Из девятнадцати отдыхающих, находившихся на базе «Рыболов Сенежья» с 9 по 12 июля, Рахманову и Инчутину на следующий день удалось разыскать восьмерых. В течение двух дней каждый из этой восьмерки был допрошен. В итоге выяснилось: с 9 по 12 июля во время своего пребывания на базе допрошенные, так же как и Голиков, видели человека, изображенного на снимке. По словам допрошенных, все три дня этот человек почти неотлучно находился на пляже возле базы.
Рахманов еще позвонил в организацию, ведающую штатами базы «Рыболов Сенежья», в отдел кадров Мосстроя. Там ему сообщили: заведующий базой отдыха «Рыболов Сенежья» Шеленков Иван Федорович ушел в отпуск 7 июля этого года, на что есть соответствующий приказ. Таким образом, показания Голикова нашли еще одно документальное подтверждение. Записав номер приказа, Рахманов поинтересовался уже из чистого любопытства: почему отпуск заведующего базой длится почти три месяца?

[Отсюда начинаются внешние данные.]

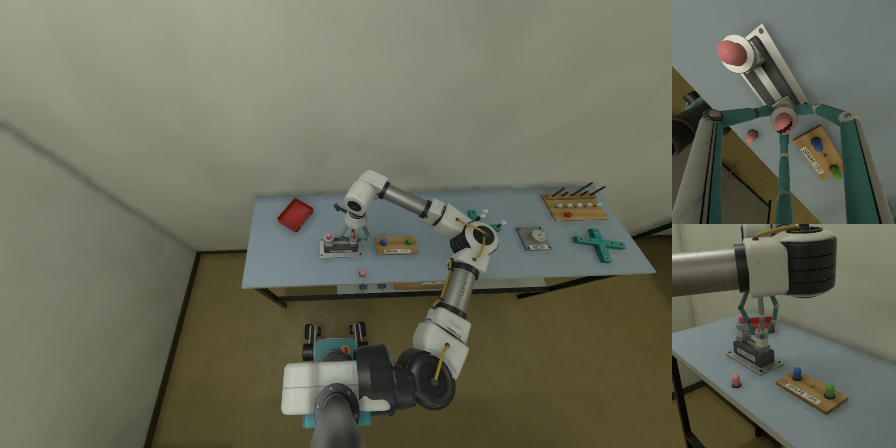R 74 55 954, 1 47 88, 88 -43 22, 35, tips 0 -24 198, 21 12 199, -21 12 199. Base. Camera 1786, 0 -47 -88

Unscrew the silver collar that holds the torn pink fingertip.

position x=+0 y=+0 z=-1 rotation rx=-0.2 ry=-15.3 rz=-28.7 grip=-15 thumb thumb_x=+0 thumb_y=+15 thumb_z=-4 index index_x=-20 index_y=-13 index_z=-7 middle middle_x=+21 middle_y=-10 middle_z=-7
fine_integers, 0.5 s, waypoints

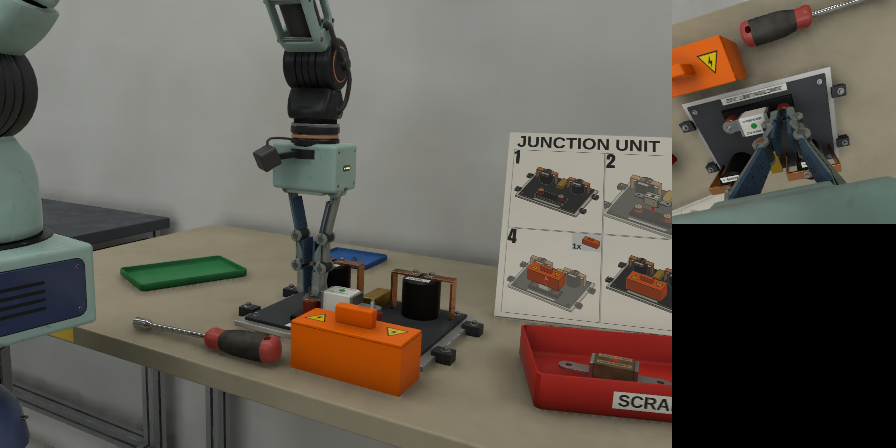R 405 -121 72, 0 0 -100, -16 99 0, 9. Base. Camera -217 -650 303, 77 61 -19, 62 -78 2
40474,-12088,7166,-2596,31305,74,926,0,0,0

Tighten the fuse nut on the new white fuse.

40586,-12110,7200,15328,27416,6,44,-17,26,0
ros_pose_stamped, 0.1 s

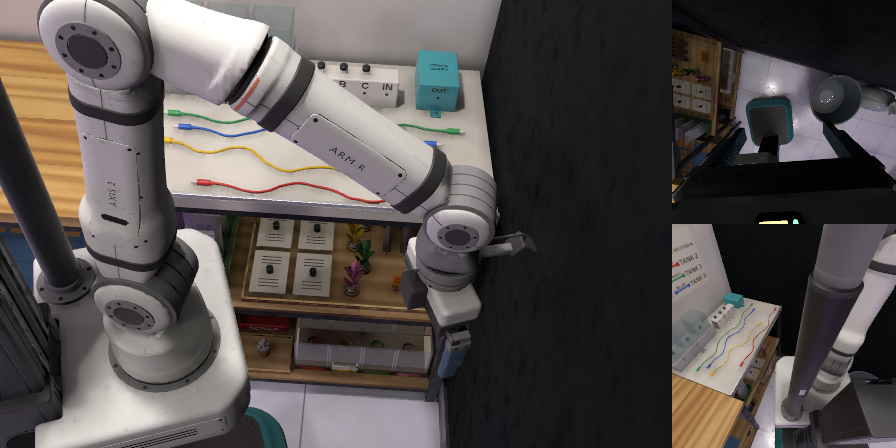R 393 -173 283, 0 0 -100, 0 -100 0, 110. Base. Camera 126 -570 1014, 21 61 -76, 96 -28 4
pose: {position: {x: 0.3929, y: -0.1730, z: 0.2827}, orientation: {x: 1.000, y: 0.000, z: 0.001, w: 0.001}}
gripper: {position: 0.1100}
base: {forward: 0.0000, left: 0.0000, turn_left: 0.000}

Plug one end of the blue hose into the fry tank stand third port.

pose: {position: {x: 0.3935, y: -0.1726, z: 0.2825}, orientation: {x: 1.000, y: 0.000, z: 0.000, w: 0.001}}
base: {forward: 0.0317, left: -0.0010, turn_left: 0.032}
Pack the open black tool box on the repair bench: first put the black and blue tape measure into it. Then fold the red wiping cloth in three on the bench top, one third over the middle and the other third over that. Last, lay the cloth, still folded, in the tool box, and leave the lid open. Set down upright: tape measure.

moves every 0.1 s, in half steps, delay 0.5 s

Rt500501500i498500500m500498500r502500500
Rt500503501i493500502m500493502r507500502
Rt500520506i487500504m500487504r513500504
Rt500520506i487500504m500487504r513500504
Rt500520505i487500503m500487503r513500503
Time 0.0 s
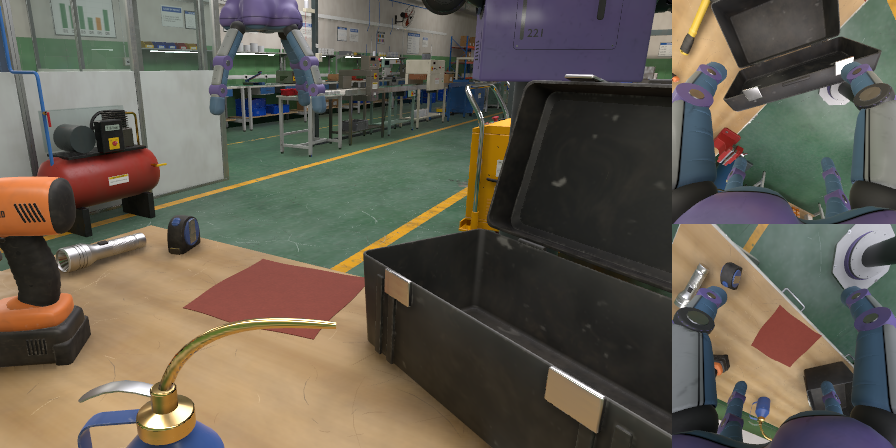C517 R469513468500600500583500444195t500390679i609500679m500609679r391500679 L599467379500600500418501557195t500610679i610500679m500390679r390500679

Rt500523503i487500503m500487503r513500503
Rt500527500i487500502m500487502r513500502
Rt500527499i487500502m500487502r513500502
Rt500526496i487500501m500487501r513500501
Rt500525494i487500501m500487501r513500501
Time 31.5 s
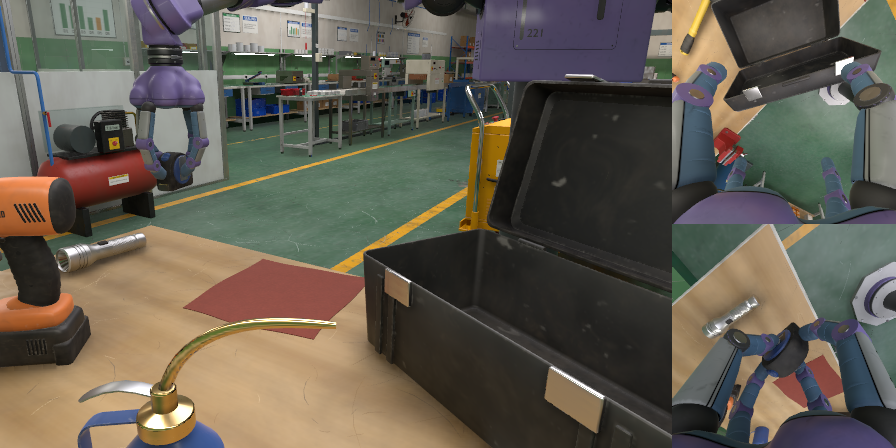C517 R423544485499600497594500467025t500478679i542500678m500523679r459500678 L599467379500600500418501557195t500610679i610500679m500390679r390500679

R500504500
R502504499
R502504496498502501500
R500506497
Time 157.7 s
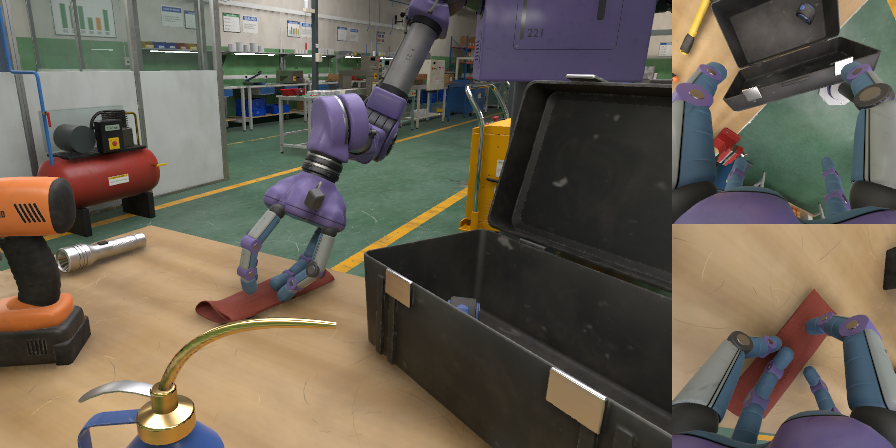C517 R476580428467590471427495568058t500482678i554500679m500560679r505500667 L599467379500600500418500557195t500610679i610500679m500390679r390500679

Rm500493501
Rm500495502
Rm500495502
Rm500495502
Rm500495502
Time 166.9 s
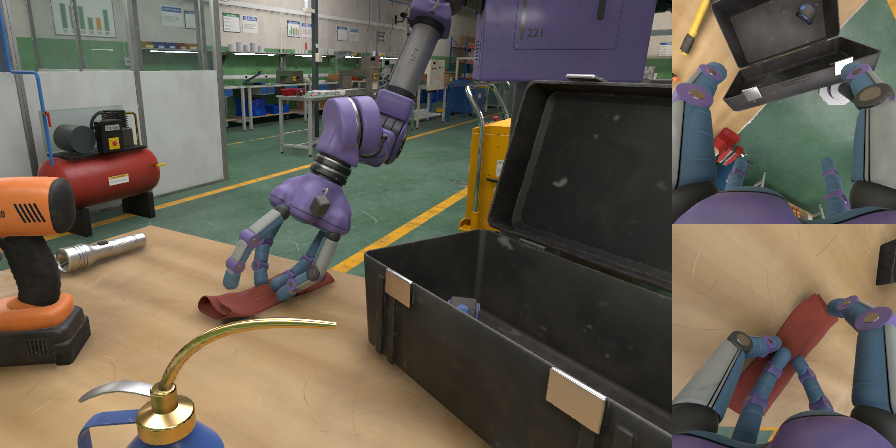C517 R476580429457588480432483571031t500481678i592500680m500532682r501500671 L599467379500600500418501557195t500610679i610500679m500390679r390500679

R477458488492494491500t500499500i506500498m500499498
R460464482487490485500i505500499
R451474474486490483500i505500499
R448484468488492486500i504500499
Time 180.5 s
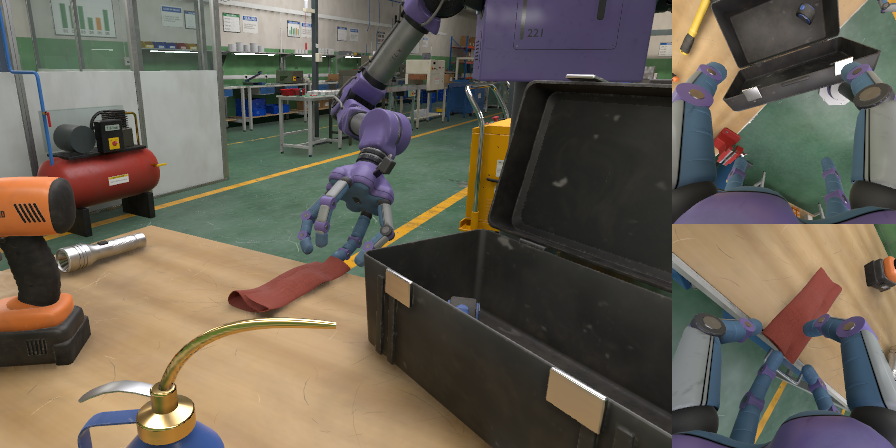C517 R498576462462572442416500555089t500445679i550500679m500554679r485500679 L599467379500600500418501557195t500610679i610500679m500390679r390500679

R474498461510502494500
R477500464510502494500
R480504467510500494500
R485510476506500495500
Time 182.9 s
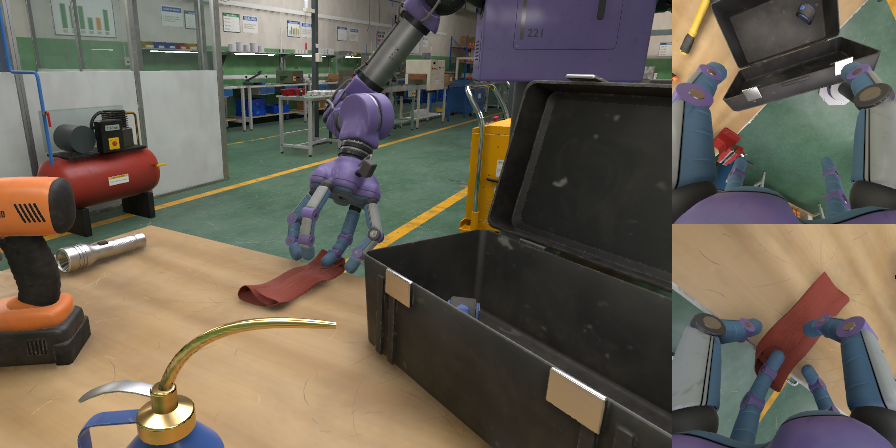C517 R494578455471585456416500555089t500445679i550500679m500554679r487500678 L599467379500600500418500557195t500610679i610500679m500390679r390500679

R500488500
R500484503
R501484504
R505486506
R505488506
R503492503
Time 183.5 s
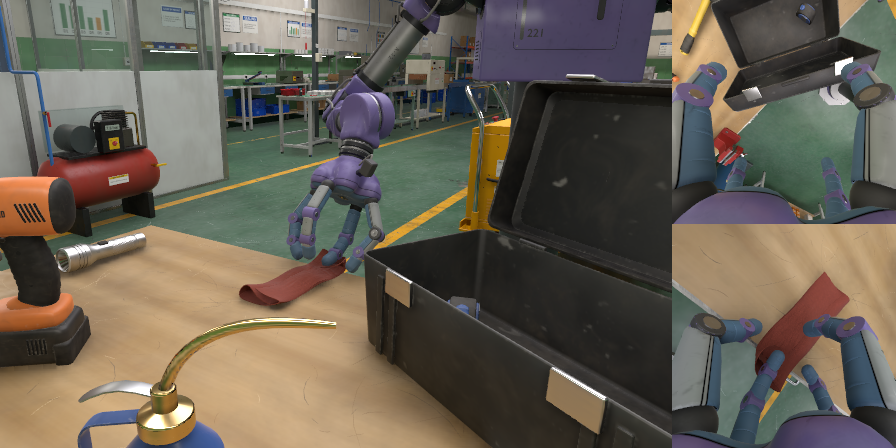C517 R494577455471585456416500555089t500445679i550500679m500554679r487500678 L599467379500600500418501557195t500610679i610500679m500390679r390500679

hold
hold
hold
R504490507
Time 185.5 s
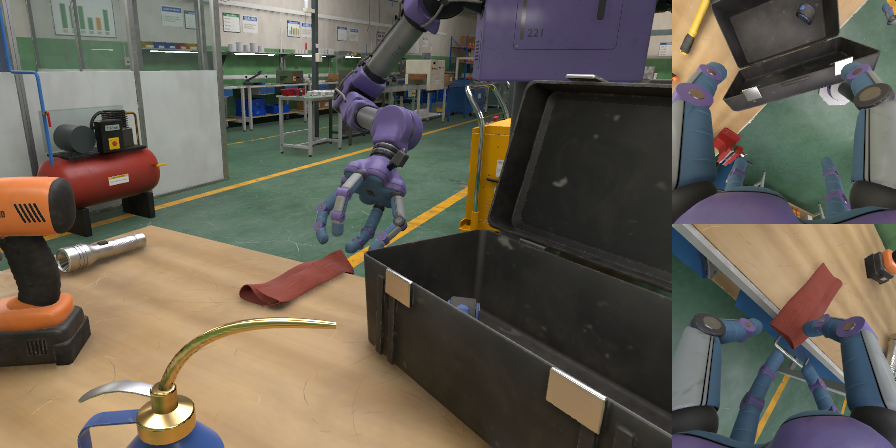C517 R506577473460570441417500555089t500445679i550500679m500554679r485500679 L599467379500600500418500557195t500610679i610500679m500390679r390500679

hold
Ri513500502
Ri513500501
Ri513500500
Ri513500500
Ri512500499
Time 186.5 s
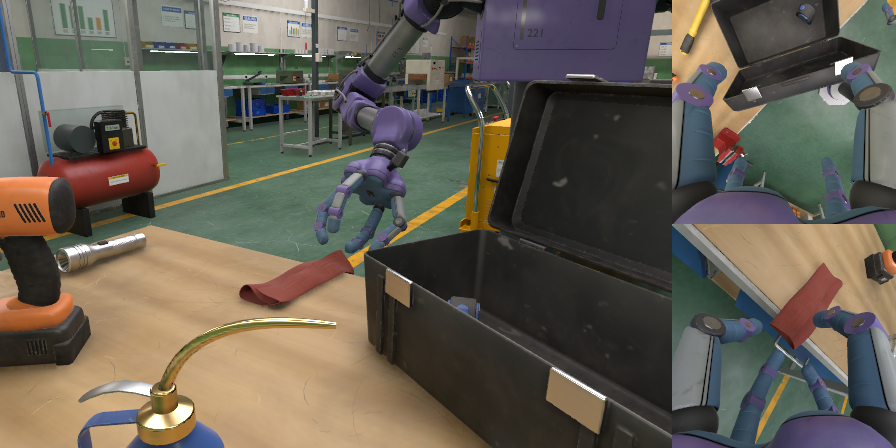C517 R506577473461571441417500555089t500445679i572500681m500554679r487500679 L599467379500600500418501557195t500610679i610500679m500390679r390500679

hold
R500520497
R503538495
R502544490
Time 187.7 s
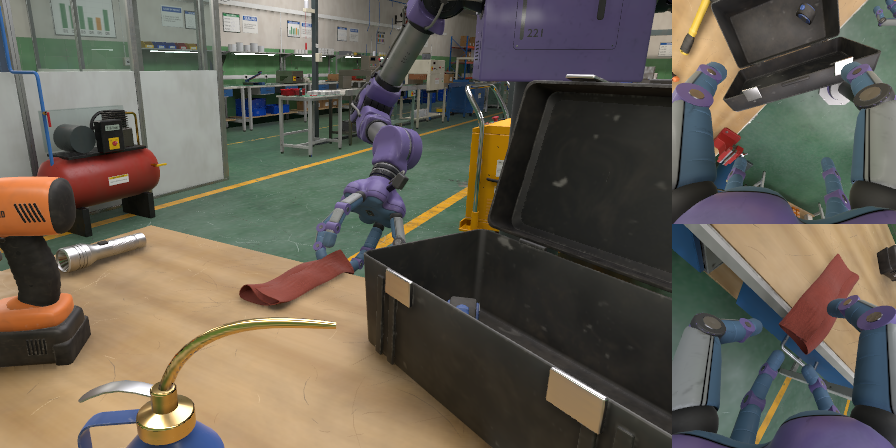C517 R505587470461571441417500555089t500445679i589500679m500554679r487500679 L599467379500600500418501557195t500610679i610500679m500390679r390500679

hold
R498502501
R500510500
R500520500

Беседовавший с ним инспектор отдела кадров ответил, что Шеленков уже второй месяц не возвращается из отпуска. Если он не даст о себе знать в самое ближайшее время, они будут вынуждены уволить его как злостного прогульщика. Подумав, Рахманов на всякий случай записал на перекидном календаре: «завбазой — прогул — выяснить». И решил, как только выдастся свободная минута, попросить Солнечногорскую райпрокуратуру выяснить, чем вызвана задержка с возвращением из отпуска Шеленкова.